Il coro Hæc dies, in questa circostanza, si offre quale punto di riferimento per ridestare l'attenzione e rinnovare la memoria delle passate novene. Testi e melodie possono riprendere vita nel cuore e illuminare il cammino dei nove giorni.
Il CD si propone come guida per avere un primo contatto con il mondo della Novena, per prendere dimestichezza con i vari elementi al fine di poter partecipare alle funzioni: cantando dopo aver pensato ai testi e averli assunti come strumenti di dialogo con il Dio che si è incarnato e con la Chiesa che ora l'accoglie trepidante.
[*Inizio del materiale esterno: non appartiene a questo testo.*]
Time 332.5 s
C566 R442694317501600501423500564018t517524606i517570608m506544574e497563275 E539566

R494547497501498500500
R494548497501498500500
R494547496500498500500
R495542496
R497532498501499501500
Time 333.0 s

Il percorso tracciato dal canto tradizionale di Hæc dies ammette delle varianti in corso d'opera, nel rispetto del principio che vige tacitamente nel programmare un evento cantoriale liturgico: ci si adatta alle capacità reali delle persone disponibili. Si scelgono, di volta in volta, i gruppi che eseguono determinati canti corali, si incaricano singole persone di intervenire da solisti. Ciò che conta è che il canto favorisca la vita di fede, contribuisca a elevare i cuori facendoli entrare in una dimensione che va oltre un'emozione estetica per confermare un'esperienza di Dio in terra.
L'itinerario della Novena si snoda attraverso precise tappe che introducono in tematiche attinenti al divenire della vita in Cristo. Come nel caso dell'oratorio musicale “The Creation” di Dan Forrest, proposto da Don Aldo Castenetto, salesiano, come viaggio estetico e spirituale in preparazione al Natale, i cui diversi movimenti musicali verranno presentati con chiavi di lettura teologiche e indicazioni musicali per una comprensione più profonda.
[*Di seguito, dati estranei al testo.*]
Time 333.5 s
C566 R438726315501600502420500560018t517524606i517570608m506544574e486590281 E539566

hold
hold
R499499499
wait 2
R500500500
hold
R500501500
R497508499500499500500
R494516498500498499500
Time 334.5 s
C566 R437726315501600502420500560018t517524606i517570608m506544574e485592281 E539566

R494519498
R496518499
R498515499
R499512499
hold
Programma di Eventi Correlati
Di seguito un esempio di programma di eventi legati alla Novena di Natale e alle celebrazioni natalizie:
- 16-24 Dicembre: Novena di Natale presso la Chiesa Monumentale, Altare del S. Natale. Alle ore 11:30 esposizione del SS Sacramento, canto della novena in canto gregoriano, benedizione Eucaristica e S. Messa.
- 25 Dicembre: NATALE DEL SIGNORE. Ore 12:00 S. Messa solenne del giorno; ore 13:00 S. Messa.
- 30 Dicembre 2011 - Concerto Spirituale. Ore 18:00: Musiche sacre dal sec. XVI-XVIII.
- 31 Dicembre 2011: Ore 11:30 Esposizione del SS Sacramento, canto del Te Deum e S. Messa.
- 1 Gennaio 2012: Ottava di Natale e Solennità della S.S. Madre di Dio. SS. Messe ore 12:00 e 13:00.
Presso la chiesa di S. Teresa degli Scalzi, via S. Teresa degli Scalzi - Napoli, vicino al Museo Nazionale, il 24 dicembre 2011 alle ore 24:00 si terrà la S. Messa cantata V.O. (Vetus Ordo).